The first projections on March 31 predicted 268 deaths by early August, and the state breathed a sigh of relief when that number was revised downward dramatically to 22 deaths on Tuesday, April 6.

In the most recent projections, researchers maintain the expectation that Montana will have enough hospital beds and ICU beds to handle the patients still expected to suffer from the virus. The projections are based on residents continuing to practice social distancing and adhering to the stay at home order.

The peak resource use for hospitals was put back a full week going from April 13 to April 20.

The projection for Wyoming has also changed. On Wednesday, the IHME revised the Wyoming death projection down from 114 to 67. The peak hospital resource use day is April 30.

The projections for the United States are improving.
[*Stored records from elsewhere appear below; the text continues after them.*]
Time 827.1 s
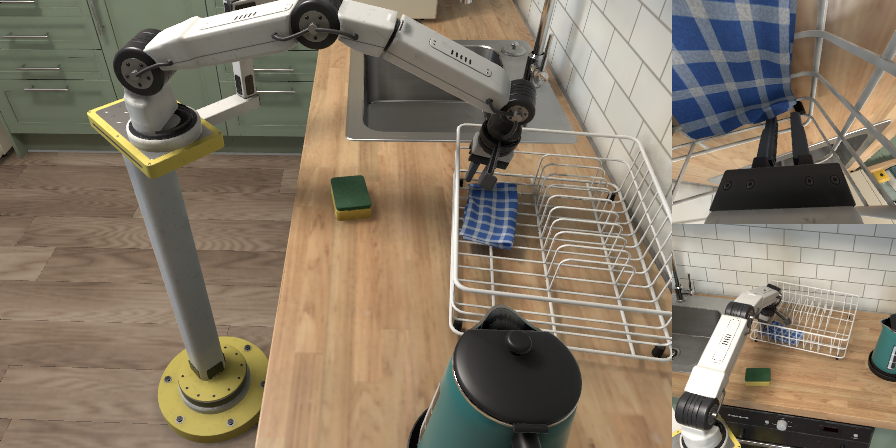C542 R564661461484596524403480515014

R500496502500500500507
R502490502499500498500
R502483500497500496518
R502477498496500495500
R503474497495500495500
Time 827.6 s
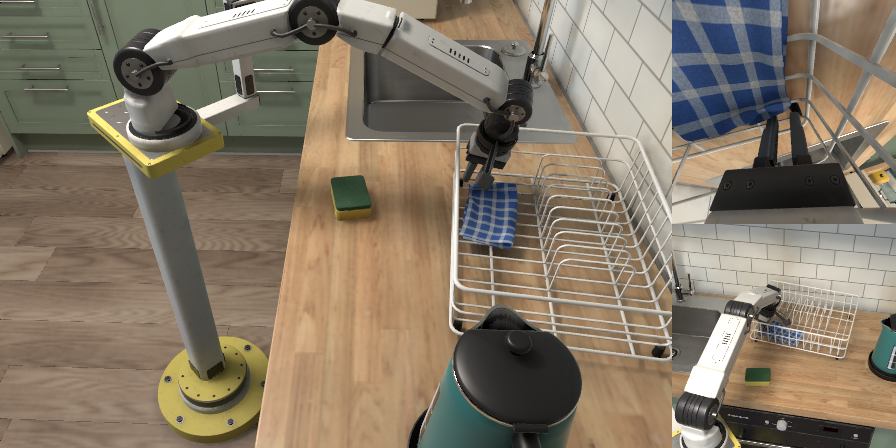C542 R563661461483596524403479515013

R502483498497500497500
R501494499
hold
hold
As of Wednesday, the model predicted the virus will kill 60,000 people in the United States over the next four months. That's about 33,000 fewer deaths than the model estimated last Thursday. While the US is still expected to face a shortage of about 16,000 hospital beds, it will need 168,000 fewer beds than previously expected, according to the new analysis.

New data on the pandemic's trajectory -- from the United States and around the world -- has been fed into the model almost every day, driving the changes. The downward adjustment suggests social distancing may be working better than expected in some places.

The model's first major shift came on Sunday, when a "massive infusion of new data" led to changes, according to the model's maker, Dr. Christopher Murray, who serves as director of the Institute for Health Metrics and Evaluation at the University of Washington School of Medicine.

Additional data on the pandemic's trajectory has always been expected, along with methodological changes to fine-tune the predictions. And from the start, researchers at IHME, who built the model, have emphasized that it would change.

But the newest version of the model underscores just how important social distancing continues to be: It assumes those measures, such as closing schools and businesses, will continue through the modeled period, which is until August. And it still predicts tens of thousands of deaths.